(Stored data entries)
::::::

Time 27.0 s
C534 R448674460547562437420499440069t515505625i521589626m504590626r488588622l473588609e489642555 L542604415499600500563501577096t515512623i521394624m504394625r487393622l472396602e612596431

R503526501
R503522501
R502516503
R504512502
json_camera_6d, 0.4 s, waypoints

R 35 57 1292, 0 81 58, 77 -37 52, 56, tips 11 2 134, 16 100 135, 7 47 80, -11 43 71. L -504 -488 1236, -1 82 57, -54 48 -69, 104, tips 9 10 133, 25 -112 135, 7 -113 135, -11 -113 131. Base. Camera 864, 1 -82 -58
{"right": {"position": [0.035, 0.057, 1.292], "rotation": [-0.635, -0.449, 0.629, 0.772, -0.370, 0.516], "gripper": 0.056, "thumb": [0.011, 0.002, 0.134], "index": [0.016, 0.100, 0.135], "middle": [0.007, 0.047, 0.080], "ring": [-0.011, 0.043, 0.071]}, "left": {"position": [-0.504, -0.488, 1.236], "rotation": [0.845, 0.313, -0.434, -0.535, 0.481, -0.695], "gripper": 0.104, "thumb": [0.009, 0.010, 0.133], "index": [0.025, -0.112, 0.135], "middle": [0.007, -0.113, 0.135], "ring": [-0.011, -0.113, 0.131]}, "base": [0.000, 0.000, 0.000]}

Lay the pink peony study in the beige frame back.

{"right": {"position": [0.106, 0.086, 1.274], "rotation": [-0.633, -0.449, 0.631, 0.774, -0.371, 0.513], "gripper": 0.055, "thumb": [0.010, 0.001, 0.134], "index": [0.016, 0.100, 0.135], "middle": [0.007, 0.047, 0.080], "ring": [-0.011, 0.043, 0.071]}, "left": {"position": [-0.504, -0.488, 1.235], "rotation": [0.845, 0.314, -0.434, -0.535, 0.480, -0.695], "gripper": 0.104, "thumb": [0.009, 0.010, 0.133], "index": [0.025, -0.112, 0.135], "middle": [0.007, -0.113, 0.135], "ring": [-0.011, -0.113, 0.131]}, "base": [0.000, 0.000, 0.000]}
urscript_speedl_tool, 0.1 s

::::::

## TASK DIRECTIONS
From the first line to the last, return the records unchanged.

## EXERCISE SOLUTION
Time 27.0 s
C534 R448674460547562437420499440069t515505625i521589626m504590626r488588622l473588609e489642555 L542604415499600500563501577096t515512623i521394624m504394625r487393622l472396602e612596431

R503526501
R503522501
R502516503
R504512502
json_camera_6d, 0.4 s, waypoints

R 35 57 1292, 0 81 58, 77 -37 52, 56, tips 11 2 134, 16 100 135, 7 47 80, -11 43 71. L -504 -488 1236, -1 82 57, -54 48 -69, 104, tips 9 10 133, 25 -112 135, 7 -113 135, -11 -113 131. Base. Camera 864, 1 -82 -58
{"right": {"position": [0.035, 0.057, 1.292], "rotation": [-0.635, -0.449, 0.629, 0.772, -0.370, 0.516], "gripper": 0.056, "thumb": [0.011, 0.002, 0.134], "index": [0.016, 0.100, 0.135], "middle": [0.007, 0.047, 0.080], "ring": [-0.011, 0.043, 0.071]}, "left": {"position": [-0.504, -0.488, 1.236], "rotation": [0.845, 0.313, -0.434, -0.535, 0.481, -0.695], "gripper": 0.104, "thumb": [0.009, 0.010, 0.133], "index": [0.025, -0.112, 0.135], "middle": [0.007, -0.113, 0.135], "ring": [-0.011, -0.113, 0.131]}, "base": [0.000, 0.000, 0.000]}

Lay the pink peony study in the beige frame back.

{"right": {"position": [0.106, 0.086, 1.274], "rotation": [-0.633, -0.449, 0.631, 0.774, -0.371, 0.513], "gripper": 0.055, "thumb": [0.010, 0.001, 0.134], "index": [0.016, 0.100, 0.135], "middle": [0.007, 0.047, 0.080], "ring": [-0.011, 0.043, 0.071]}, "left": {"position": [-0.504, -0.488, 1.235], "rotation": [0.845, 0.314, -0.434, -0.535, 0.480, -0.695], "gripper": 0.104, "thumb": [0.009, 0.010, 0.133], "index": [0.025, -0.112, 0.135], "middle": [0.007, -0.113, 0.135], "ring": [-0.011, -0.113, 0.131]}, "base": [0.000, 0.000, 0.000]}
urscript_speedl_tool, 0.1 s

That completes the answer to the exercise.